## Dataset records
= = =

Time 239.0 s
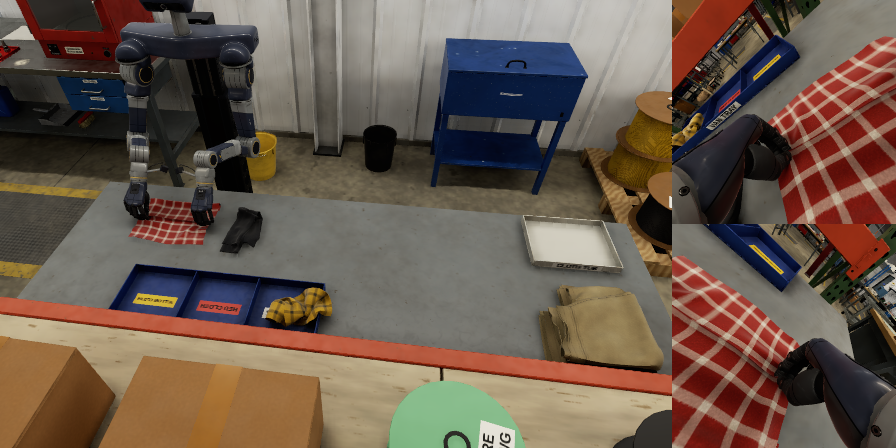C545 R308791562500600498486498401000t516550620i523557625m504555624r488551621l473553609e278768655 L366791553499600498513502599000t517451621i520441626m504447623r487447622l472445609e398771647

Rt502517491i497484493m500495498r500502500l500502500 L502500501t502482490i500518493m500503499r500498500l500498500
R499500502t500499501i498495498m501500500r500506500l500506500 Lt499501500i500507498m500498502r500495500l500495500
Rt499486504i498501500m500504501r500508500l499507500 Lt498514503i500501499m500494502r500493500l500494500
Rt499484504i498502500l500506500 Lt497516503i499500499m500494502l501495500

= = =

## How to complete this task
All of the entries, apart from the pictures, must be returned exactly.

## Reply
Time 239.0 s
C545 R308791562500600498486498401000t516550620i523557625m504555624r488551621l473553609e278768655 L366791553499600498513502599000t517451621i520441626m504447623r487447622l472445609e398771647

Rt502517491i497484493m500495498r500502500l500502500 L502500501t502482490i500518493m500503499r500498500l500498500
R499500502t500499501i498495498m501500500r500506500l500506500 Lt499501500i500507498m500498502r500495500l500495500
Rt499486504i498501500m500504501r500508500l499507500 Lt498514503i500501499m500494502r500493500l500494500
Rt499484504i498502500l500506500 Lt497516503i499500499m500494502l501495500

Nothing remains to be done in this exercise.